After four and half raging years of Trump Derangement Syndrome, voters are even more unlikely to admit to pollsters that they are voting for Trump. Especially with friends, co-workers, or family members listening to the conversation. Some will say they are voting for Biden, and others will hang up the phone. In the more liberal areas of New Jersey, you don’t see any lawn signs for Trump or people wearing MAGA hats. That’s how suppressed conservative political expression has become.

2. MAIL-IN-BALLOT SYSTEM.

The effect of the mail-in vote system on partisan turnout and vote share, as fully described in this essay.

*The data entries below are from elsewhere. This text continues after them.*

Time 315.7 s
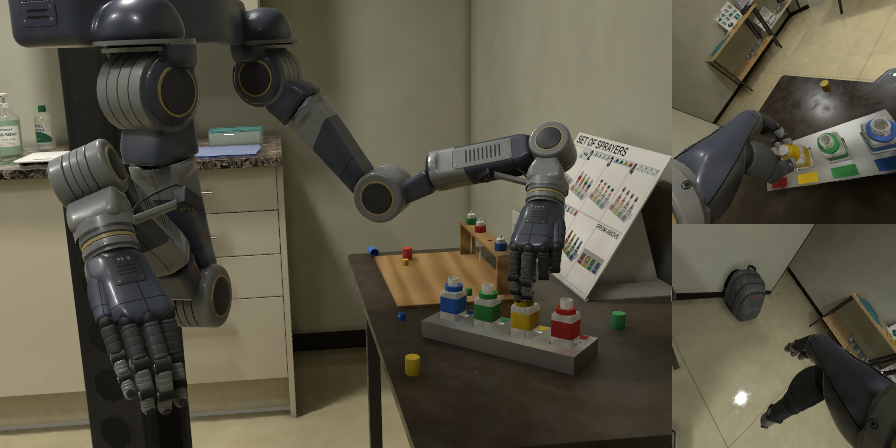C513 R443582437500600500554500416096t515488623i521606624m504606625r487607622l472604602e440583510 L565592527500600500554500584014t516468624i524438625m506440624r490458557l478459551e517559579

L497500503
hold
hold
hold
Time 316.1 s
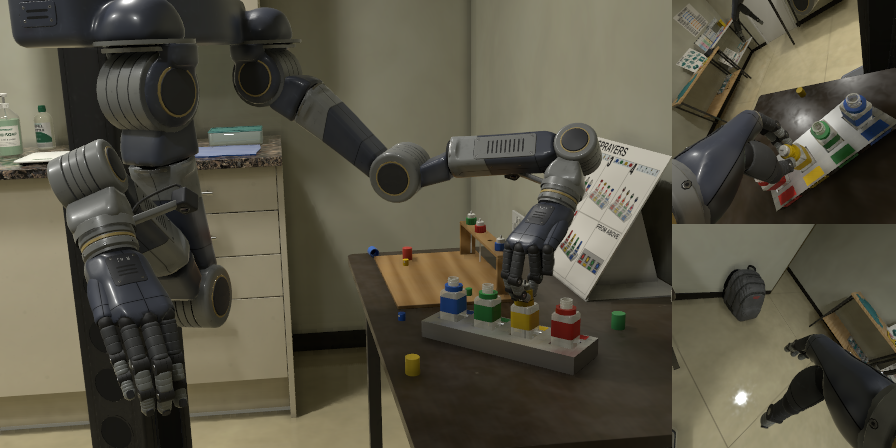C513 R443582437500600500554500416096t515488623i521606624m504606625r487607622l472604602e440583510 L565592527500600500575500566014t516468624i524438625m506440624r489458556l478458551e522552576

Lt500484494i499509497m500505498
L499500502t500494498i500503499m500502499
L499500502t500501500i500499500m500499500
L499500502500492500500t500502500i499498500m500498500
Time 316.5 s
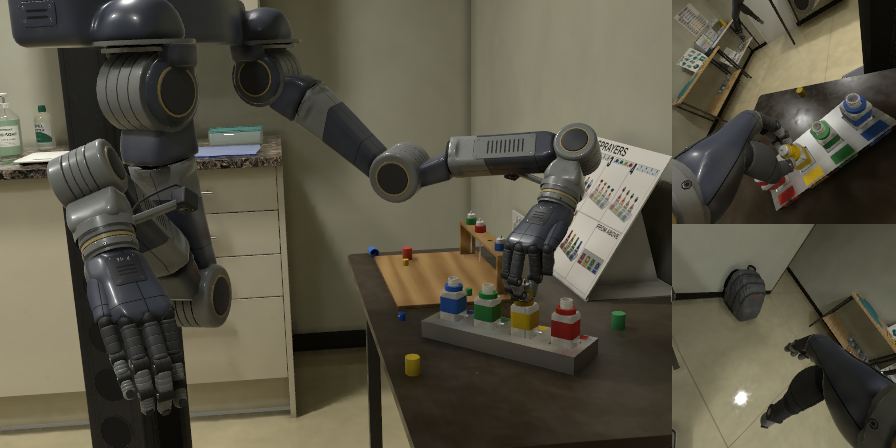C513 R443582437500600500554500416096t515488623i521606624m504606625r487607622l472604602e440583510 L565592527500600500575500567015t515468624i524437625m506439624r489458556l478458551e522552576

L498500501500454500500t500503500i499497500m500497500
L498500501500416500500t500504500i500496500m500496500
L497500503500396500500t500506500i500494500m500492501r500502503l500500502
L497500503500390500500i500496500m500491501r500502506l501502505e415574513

3. PSYCHOLOGICAL TACTICS ARE BACKFIRING.

The pollsters, along with pundits and the mainstream media, are all saying that New Jersey for Biden is a done deal, so why vote. Trying to change people’s perception of reality is emotional abuse. These psychological tactics are a bit like gaslighting. They think they can discourage conservative voters into staying home. Ironically, these psychological tactics will do more to depress the Democratic vote in the urban centers. Complacency that New Jersey will vote Blue has set in. “We got this; enough other people are voting. I don’t need to fill out this complicated paperwork”. Republican-leaning voters are personally responsible, and are more likely to vote no matter what.

“Likely voters” answering pollsters are not actual voters who successfully maneuver the mail-in-ballot system. Take 10% away from Biden and give it to Trump, and suddenly the race is a coin toss. On Election Day in New Jersey, the dreamology of Equality of Opportunity will crash and burn against the wall of reality and personal responsibility. 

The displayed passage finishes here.